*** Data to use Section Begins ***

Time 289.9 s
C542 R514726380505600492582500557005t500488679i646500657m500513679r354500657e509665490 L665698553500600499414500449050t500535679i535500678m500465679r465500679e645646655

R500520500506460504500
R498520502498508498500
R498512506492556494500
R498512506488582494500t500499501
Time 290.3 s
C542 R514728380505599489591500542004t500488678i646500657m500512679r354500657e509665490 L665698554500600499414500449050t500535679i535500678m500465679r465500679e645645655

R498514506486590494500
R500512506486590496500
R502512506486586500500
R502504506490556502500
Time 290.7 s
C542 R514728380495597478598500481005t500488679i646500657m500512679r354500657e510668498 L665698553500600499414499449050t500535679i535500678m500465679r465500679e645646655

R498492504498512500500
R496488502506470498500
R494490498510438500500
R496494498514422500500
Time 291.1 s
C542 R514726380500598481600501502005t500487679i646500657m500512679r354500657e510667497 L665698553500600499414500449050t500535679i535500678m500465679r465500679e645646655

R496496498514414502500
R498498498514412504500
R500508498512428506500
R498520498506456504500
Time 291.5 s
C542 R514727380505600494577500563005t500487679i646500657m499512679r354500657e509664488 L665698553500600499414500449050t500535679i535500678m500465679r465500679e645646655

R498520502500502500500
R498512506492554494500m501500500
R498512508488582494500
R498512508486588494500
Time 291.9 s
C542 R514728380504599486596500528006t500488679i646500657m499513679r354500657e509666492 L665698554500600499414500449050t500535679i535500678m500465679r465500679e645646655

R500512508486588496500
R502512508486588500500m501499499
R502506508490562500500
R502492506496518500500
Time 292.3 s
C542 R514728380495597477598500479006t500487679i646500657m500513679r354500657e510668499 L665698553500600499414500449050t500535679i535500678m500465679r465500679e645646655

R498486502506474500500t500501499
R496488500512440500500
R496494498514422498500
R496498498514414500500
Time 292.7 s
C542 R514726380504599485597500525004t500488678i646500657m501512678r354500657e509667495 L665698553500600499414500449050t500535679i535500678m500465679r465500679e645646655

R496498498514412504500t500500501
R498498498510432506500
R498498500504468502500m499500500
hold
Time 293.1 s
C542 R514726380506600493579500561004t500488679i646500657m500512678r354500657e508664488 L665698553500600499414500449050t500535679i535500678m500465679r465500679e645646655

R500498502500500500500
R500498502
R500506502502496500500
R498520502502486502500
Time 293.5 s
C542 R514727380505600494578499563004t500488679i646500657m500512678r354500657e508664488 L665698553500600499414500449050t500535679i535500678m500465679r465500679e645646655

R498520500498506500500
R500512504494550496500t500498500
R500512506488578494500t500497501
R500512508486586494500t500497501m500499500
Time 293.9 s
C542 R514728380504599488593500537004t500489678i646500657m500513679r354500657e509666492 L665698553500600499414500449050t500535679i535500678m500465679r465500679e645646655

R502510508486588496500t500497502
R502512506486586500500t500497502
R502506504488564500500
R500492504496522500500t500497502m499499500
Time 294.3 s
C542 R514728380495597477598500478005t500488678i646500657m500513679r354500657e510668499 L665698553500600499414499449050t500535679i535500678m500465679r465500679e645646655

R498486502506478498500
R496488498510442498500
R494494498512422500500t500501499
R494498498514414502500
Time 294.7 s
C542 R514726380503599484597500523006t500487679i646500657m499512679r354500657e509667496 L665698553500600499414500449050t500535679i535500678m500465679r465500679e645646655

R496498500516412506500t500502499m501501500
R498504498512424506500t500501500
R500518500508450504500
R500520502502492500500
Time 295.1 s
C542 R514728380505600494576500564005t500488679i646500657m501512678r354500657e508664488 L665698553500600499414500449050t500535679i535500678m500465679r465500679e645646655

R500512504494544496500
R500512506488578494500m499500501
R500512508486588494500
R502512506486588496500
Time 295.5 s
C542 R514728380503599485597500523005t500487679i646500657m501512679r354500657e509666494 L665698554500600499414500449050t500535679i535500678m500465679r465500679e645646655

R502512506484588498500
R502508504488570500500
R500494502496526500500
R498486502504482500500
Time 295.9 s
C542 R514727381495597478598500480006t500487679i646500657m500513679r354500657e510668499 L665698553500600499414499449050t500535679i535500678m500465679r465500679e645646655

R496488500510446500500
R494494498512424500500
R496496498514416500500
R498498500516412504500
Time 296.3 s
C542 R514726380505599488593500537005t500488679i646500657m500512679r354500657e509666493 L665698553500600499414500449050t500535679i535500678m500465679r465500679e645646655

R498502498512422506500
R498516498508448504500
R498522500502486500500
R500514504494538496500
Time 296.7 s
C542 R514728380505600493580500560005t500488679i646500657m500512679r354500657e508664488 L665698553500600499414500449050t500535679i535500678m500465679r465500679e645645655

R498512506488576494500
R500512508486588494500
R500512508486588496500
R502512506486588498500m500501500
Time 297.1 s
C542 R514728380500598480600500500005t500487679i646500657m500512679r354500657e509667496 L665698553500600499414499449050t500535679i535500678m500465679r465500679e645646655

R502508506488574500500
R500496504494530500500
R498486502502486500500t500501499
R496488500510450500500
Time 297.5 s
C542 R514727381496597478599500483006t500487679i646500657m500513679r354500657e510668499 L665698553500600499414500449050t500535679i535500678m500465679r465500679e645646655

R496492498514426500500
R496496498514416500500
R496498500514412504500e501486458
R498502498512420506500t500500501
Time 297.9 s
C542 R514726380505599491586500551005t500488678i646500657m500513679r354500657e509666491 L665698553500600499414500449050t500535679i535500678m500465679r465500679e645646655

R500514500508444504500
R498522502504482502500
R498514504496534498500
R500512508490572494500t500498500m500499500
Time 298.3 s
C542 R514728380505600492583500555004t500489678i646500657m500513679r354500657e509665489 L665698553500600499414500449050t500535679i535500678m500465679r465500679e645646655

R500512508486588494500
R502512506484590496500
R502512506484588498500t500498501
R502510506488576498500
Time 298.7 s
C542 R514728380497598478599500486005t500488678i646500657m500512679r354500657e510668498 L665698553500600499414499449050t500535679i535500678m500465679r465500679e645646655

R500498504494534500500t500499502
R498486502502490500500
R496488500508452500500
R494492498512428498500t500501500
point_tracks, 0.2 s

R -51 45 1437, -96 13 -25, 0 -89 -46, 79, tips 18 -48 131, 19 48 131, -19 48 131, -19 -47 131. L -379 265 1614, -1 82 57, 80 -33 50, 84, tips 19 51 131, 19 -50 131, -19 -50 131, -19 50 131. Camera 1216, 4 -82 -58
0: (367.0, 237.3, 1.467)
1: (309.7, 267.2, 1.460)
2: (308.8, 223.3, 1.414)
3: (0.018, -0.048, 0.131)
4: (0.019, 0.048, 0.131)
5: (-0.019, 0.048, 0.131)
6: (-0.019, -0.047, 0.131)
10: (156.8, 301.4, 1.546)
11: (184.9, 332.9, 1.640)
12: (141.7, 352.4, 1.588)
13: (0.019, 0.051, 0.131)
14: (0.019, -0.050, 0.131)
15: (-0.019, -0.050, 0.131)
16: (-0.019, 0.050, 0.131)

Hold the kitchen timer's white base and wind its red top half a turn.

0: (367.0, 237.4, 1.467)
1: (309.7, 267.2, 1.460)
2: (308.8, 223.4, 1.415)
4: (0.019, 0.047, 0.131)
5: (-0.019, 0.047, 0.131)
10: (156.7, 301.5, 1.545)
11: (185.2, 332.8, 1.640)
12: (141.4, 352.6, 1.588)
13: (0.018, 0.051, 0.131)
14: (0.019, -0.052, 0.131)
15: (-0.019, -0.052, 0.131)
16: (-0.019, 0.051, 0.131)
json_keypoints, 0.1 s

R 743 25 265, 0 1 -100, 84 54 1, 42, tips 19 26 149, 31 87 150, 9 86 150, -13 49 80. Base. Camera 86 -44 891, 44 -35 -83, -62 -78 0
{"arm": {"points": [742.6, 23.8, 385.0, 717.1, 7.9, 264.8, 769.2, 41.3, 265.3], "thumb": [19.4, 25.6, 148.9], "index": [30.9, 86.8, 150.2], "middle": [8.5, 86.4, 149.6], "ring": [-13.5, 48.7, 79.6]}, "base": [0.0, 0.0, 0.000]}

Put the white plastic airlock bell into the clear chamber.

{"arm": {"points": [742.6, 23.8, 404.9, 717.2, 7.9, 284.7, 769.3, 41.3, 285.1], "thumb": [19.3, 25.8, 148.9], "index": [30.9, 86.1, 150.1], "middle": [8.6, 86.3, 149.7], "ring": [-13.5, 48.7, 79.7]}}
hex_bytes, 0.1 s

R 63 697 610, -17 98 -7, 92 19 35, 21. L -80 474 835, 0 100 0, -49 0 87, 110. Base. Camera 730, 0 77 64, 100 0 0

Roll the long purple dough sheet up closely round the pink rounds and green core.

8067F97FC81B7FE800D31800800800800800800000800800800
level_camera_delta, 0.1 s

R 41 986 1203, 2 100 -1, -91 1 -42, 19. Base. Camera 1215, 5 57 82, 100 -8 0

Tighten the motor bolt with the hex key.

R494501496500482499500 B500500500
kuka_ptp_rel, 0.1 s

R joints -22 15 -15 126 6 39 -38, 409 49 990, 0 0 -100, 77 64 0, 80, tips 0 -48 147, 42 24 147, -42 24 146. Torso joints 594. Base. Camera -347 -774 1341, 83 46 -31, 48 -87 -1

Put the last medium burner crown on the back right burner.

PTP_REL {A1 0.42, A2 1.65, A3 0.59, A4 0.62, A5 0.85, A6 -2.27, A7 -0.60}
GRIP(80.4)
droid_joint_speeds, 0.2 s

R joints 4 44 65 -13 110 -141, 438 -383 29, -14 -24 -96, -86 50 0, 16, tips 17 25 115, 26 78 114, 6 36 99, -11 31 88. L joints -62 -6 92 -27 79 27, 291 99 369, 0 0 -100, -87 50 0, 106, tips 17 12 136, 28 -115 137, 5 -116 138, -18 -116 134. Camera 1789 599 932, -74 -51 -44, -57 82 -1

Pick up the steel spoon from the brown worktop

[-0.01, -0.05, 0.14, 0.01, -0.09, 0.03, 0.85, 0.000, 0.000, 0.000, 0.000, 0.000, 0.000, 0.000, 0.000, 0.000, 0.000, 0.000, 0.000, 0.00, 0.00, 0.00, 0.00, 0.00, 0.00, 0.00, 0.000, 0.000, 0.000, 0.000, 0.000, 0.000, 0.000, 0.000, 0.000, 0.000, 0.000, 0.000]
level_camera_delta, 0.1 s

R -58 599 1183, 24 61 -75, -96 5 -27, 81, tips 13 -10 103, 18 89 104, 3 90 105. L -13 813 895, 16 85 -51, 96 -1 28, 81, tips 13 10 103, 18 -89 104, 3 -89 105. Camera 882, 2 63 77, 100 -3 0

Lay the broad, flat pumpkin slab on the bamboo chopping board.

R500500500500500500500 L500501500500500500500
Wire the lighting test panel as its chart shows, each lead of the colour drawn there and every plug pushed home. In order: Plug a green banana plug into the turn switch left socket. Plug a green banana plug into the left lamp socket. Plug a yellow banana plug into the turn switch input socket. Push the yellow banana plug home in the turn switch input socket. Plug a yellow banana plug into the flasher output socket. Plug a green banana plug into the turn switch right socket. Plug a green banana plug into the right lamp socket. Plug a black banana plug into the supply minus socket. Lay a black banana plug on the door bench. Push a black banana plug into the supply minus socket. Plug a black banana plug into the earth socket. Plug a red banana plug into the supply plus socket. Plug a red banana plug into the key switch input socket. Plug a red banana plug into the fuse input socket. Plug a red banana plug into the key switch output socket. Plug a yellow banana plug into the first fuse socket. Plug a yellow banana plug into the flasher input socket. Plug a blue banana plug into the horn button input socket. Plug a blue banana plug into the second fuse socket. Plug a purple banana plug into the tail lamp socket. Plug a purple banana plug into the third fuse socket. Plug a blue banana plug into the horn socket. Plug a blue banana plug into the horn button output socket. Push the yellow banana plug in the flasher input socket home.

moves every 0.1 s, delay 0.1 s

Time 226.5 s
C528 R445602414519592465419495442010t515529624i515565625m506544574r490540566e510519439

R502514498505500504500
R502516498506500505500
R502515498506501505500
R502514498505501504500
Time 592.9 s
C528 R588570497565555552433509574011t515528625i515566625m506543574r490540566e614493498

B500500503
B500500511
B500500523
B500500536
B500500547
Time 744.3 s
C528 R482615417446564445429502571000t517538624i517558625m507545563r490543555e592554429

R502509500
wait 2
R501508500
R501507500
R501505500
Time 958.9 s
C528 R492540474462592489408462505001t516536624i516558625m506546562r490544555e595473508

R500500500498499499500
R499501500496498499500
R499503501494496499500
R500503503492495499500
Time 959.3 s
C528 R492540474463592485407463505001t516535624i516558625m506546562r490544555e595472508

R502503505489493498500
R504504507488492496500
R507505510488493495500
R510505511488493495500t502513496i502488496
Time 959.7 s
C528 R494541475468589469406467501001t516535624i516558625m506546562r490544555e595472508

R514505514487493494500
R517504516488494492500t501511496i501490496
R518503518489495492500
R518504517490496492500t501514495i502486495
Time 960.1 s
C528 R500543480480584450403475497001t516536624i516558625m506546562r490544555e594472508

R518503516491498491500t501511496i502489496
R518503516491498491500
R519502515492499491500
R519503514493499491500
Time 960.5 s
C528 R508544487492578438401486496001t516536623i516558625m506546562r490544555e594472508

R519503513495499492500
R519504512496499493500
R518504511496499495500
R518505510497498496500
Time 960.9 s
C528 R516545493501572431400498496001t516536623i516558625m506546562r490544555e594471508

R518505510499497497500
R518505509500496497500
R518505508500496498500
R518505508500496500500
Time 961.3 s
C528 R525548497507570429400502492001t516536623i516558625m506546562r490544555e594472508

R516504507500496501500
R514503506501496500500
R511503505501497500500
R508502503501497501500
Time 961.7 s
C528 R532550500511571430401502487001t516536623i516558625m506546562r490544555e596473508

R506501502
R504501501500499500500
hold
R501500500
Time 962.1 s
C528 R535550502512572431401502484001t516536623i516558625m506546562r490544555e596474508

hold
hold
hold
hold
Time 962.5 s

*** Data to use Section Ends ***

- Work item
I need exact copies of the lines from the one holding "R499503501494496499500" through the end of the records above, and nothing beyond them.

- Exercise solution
R499503501494496499500
R500503503492495499500
Time 959.3 s
C528 R492540474463592485407463505001t516535624i516558625m506546562r490544555e595472508

R502503505489493498500
R504504507488492496500
R507505510488493495500
R510505511488493495500t502513496i502488496
Time 959.7 s
C528 R494541475468589469406467501001t516535624i516558625m506546562r490544555e595472508

R514505514487493494500
R517504516488494492500t501511496i501490496
R518503518489495492500
R518504517490496492500t501514495i502486495
Time 960.1 s
C528 R500543480480584450403475497001t516536624i516558625m506546562r490544555e594472508

R518503516491498491500t501511496i502489496
R518503516491498491500
R519502515492499491500
R519503514493499491500
Time 960.5 s
C528 R508544487492578438401486496001t516536623i516558625m506546562r490544555e594472508

R519503513495499492500
R519504512496499493500
R518504511496499495500
R518505510497498496500
Time 960.9 s
C528 R516545493501572431400498496001t516536623i516558625m506546562r490544555e594471508

R518505510499497497500
R518505509500496497500
R518505508500496498500
R518505508500496500500
Time 961.3 s
C528 R525548497507570429400502492001t516536623i516558625m506546562r490544555e594472508

R516504507500496501500
R514503506501496500500
R511503505501497500500
R508502503501497501500
Time 961.7 s
C528 R532550500511571430401502487001t516536623i516558625m506546562r490544555e596473508

R506501502
R504501501500499500500
hold
R501500500
Time 962.1 s
C528 R535550502512572431401502484001t516536623i516558625m506546562r490544555e596474508

hold
hold
hold
hold
Time 962.5 s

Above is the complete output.